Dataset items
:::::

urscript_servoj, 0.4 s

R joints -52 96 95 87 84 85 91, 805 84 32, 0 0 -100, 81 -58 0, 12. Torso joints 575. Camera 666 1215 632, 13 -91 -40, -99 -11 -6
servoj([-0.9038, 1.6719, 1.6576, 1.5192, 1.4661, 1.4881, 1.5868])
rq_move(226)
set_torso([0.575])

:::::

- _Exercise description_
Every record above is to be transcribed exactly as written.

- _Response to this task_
urscript_servoj, 0.4 s

R joints -52 96 95 87 84 85 91, 805 84 32, 0 0 -100, 81 -58 0, 12. Torso joints 575. Camera 666 1215 632, 13 -91 -40, -99 -11 -6
servoj([-0.9038, 1.6719, 1.6576, 1.5192, 1.4661, 1.4881, 1.5868])
rq_move(226)
set_torso([0.575])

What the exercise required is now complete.